Video palsu juga diterbitkan di halaman Facebook surat kabar Hong Kong Wen Wei Po, serta di situs berita China dan dalam berbagai bahasa.
Pencarian gambar terbalik di Google menunjukkan bahwa video-video tersebut sudah lama. Salah satu klip pertama diunggah pada 9 Mei 2025 di X dengan teks dalam bahasa Turki bertuliskan “Ini Prancis”.
Kemenangan PSG 2025
Sebuah video yang diposting pada 9 Mei 2025 menunjukkan seorang pria dalam video berbahasa Prancis mengungkapkan: “Orang itu mencoba menabrak sekelompok orang. Dia kabur. Dia meninggalkan mobilnya. Saya jamin itu sangat intens bagi dia.”

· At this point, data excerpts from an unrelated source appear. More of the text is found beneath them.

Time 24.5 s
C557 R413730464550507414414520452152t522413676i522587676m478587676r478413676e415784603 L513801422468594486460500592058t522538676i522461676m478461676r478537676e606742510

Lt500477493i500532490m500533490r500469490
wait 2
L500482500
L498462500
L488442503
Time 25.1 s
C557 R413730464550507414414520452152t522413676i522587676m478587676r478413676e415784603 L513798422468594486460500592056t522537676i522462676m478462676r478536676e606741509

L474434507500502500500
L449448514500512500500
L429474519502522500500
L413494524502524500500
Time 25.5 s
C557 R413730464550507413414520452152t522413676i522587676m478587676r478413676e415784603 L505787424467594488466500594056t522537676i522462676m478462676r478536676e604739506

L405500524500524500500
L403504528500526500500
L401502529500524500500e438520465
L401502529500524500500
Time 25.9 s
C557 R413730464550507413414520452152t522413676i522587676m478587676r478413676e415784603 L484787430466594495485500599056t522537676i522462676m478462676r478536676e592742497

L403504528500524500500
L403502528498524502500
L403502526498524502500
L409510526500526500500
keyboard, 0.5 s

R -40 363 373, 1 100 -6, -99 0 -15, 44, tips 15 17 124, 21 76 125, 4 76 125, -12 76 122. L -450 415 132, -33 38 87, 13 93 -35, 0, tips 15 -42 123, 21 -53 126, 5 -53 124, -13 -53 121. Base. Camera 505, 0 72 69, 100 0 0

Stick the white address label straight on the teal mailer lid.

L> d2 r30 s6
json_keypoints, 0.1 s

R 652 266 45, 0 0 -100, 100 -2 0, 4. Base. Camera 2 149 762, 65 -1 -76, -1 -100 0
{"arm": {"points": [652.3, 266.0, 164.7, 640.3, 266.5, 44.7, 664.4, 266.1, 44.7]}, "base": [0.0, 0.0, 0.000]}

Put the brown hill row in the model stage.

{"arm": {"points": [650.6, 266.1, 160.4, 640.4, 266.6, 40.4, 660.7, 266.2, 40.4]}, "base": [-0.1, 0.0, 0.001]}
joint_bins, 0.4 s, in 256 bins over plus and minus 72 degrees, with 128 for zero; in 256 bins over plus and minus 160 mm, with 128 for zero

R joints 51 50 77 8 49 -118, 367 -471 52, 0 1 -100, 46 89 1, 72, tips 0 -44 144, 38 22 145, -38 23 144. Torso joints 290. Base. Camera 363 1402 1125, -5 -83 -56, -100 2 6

Kantor kejaksaan Paris menyatakan pada 11 Mei 2025 bahwa pengemudi mobil tersebut ditangkap setelah melaju melewati kerumunan yang merayakan kualifikasi PSG untuk final Liga Champions di Champs-Élysées, melukai tiga orang.
Pencarian gambar terbalik lebih lanjut menemukan klip lain dari insiden yang sama yang diambil dari sudut berbeda, termasuk laporan video dari media Prancis Le Parisien dengan judul, “Mobil melaju ke kerumunan penggemar dekat Champs-Élysées setelah kemenangan PSG”.
Protes Paris 2022
Pemandangan mobil terbalik dan halte bus yang rusak diambil selama demonstrasi di Paris pada tahun 2022.
Bagian pertama video dibagikan oleh jurnalis Prancis Remy Buisine di X pada 24 Desember 2022. AFP juga menerbitkan video yang menunjukkan mobil yang sama terbalik.
Klip tersebut sebelumnya juga pernah dibagikan dengan klaim palsu yang mengaitkannya dengan protes terhadap reformasi pensiun di Prancis pada tahun 2023.
Protes Georgia 2024
Video ketiga yang dipublikasikan oleh media Spanyol El País pada 3 Desember 2024 menampilkan seorang demonstran sedang membangun meriam kembang api dalam protes pro-Eropa di Georgia.
Media lain juga menerbitkan klip yang sama dan menyebutkan bahwa itu terjadi di sekitar gedung parlemen di Tbilisi, Georgia.
Kesimpulan
Informasi yang salah tentang video-video terkait perayaan PSG ini menunjukkan bagaimana konten lama bisa digunakan untuk menciptakan narasi baru yang salah. Hal ini menyoroti pentingnya memverifikasi sumber informasi sebelum membagikannya di media sosial.